Шрифт:
Интервал:
Закладка:
— Однако вы так это рисуете, будто при сем присутствовали! Сколько же подтянул сюда войск князь Лантань? — спросил Дьяченко.
— А сколько вы думаете? Затрудняетесь сказать? — чуть склоняясь к Дьяченко, спросил Венюков. — До пяти тысяч человек и сорок пушек! Больше шести солдат на одного албазинца, а на каждую пушку Алексея Толбузина — пять маньчжурских. Богдыхан Кан-си приказал Лантаню приступом взять Албазин и сразу же наступать на Нерчинск.
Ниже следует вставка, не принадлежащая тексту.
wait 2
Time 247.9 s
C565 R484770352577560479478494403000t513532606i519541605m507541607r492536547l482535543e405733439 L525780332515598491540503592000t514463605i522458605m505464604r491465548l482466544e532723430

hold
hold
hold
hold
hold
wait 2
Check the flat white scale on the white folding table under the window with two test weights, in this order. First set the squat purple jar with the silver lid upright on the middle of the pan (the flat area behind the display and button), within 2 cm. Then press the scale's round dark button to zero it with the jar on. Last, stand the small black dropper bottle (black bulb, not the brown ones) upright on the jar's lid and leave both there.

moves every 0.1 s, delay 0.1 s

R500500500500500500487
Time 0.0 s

Для этого наступления они пригнали три тысячи лошадей! Богдыхан замахивался чуть ли не на всю Восточную Сибирь.
К офицерам подошел подпоручик Прещепенко.
— Столб с названием поставлен, — сказал он, — но почему все так взволнованы? Расскажите хоть вы, что здесь было?
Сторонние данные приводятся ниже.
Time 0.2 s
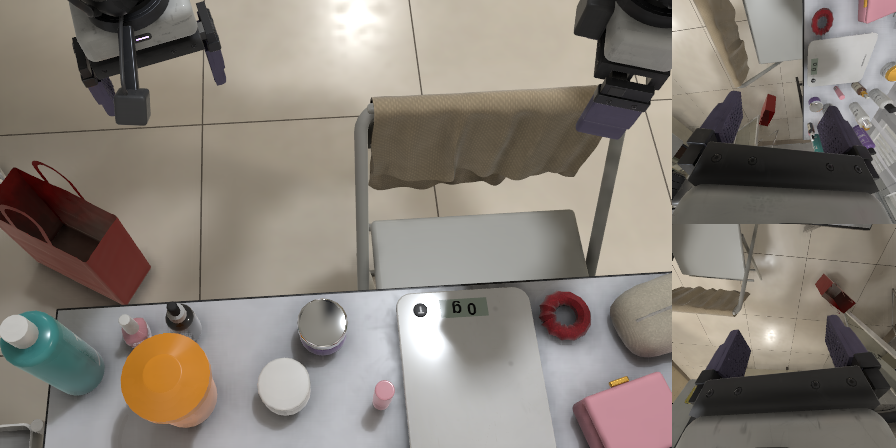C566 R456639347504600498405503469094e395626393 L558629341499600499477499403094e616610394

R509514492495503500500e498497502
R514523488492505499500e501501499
— Ну, подпоручик, я удивляюсь, — нахмурился Венюков. — Как можно отправляться на Амур и не поинтересоваться его историей! Что бы вы предприняли, например, если бы сейчас к этому берегу начала приставать флотилия маньчжурских войск, угрожая вам пушками и осыпая берег тучами «огненных» стрел? Как бы вы поступили?
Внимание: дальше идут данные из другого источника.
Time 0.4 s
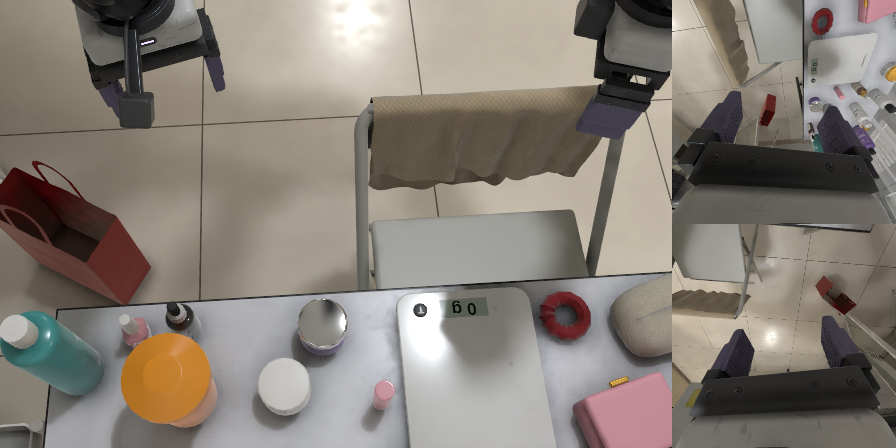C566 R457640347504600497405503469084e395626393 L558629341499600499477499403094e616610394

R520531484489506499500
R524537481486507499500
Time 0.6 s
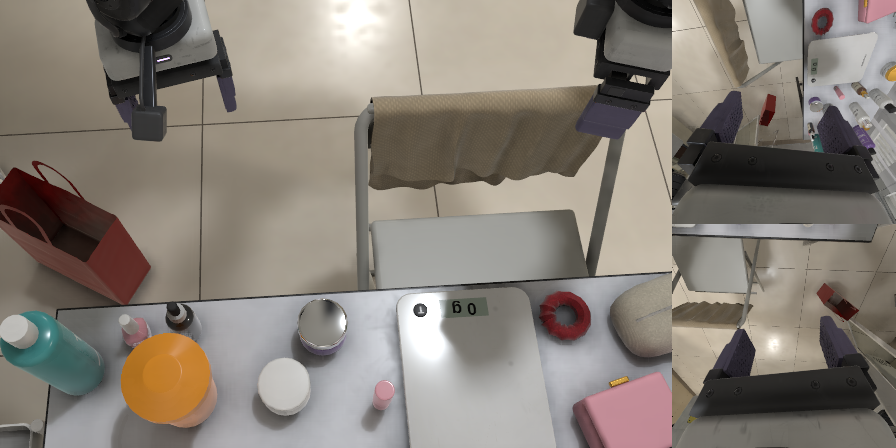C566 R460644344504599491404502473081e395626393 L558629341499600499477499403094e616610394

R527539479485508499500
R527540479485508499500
— Шутите, — улыбнулся подпоручик.
— Албазинцам было не до шуток. Ведь именно так случилось в июле 1686 года. Когда первые бусы ткнулись носами в берег, со стороны крепости, может быть, с этого места, где мы стоим, грянул ружейный залп и грохнули пушки, а отряд Афанасия Бейтона бросился навстречу высаживавшимся врагам. Передовой десант маньчжур был смят, поколот пиками, побит прикладами тяжелых пищалей. Солдаты, бежавшие на бусы, в панике отталкивались веслами от берега, а днища их судов подминали тех, кто оказался за бортом. Бусы налетали друг на друга. Сам командующий пятитысячной ордой Лантань метался по палубе украшенного конскими хвостами и шелковыми полотнищами буса, размахивал сразу двумя мечами и в гневе отрубил голову какому-то подвернувшемуся сановнику. Так началась пятимесячная оборона Албазина… Извините, кажется, нас зовут.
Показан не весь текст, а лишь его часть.